Karlijn Han, a lawyer for plaintiff Offlimits, a campaign group, said that because Grok and X had been told to stop offering the technology that makes it possible to undress Dutch people, the order applied everywhere, and not only in the Netherlands.

In the past, X has simply instituted geographic filters when told to block certain types of content.

Contradictory claims

The order issued on Thursday by the Amsterdam District Court is the first binding injunction by a European court on an AI image generator involving non-consensual sexualised content.

Dutch law already prohibits the creation and distribution of deepfake nude images without consent.

Grok launched its image generator in late December 2025, leading to the generation of millions of sexualised images, including those of children, many of which were publicly distributed on X, prompting legal actions in a number of countries.

xAI, the parent company of X and Grok, has claimed that it implemented stringent safeguards against the generation of such images in January, categorically rejecting that Grok is still capable of generating non-consensual sexualised imagery or child pornography.
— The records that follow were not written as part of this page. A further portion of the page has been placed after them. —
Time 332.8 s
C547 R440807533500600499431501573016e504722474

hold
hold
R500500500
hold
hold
But it simultaneously also told the court that it is impossible to completely stop users from misusing the system, the court noted.

Liability

It said that evidence submitted by Offlimits on 9 March showed that Grok was still able to generate a video of an existing person in a sexualised context, from a single uploaded photo, with no verification of consent.

“The fact that generating this video was apparently still possible on the same day that the defendants wrote to Offlimits categorically rejecting any suggestion that such content can be generated raises reasonable doubt regarding the certainty with which the defendants stated that the measures taken are adequate,” the court order reads.
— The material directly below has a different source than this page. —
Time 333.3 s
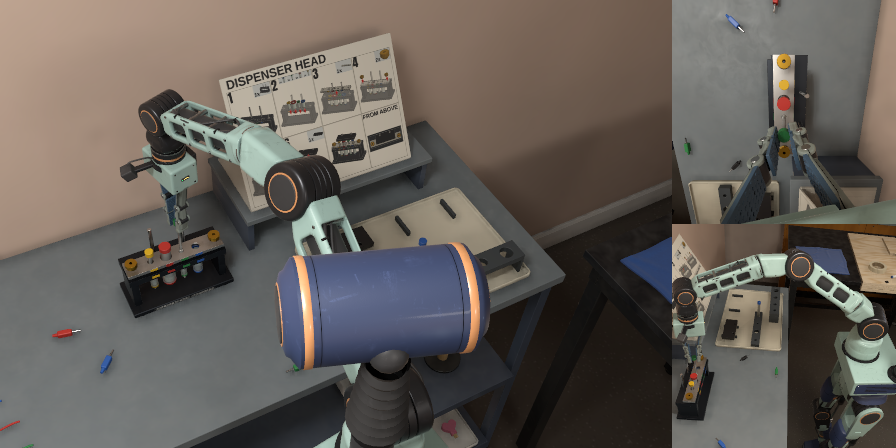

xAI argues that users, not the company, are responsible for the misuse of Grok.

But the court said that xAI is the appropriate party to prevent the generation and distribution of unlawful images, as it is the internet intermediary with control over Grok’s functions – regardless of whether or not it is liable alongside users.

International investigations

Offlimits, which offers expertise on online sexual abuse, and Fonds Slachtofferhulp, a victim support organisation, are the plaintiffs.

The defendants have been given 10 working days from the service of the order to confirm in writing to Offlimits how they have complied, with lack of a response deemed non-compliance.

The EU, Ofcom, Ireland’s Data Protection Commission, and other jurisdictions have opened probes into Grok’s sexualised imagery, while a number of lawsuits have been filed in the US.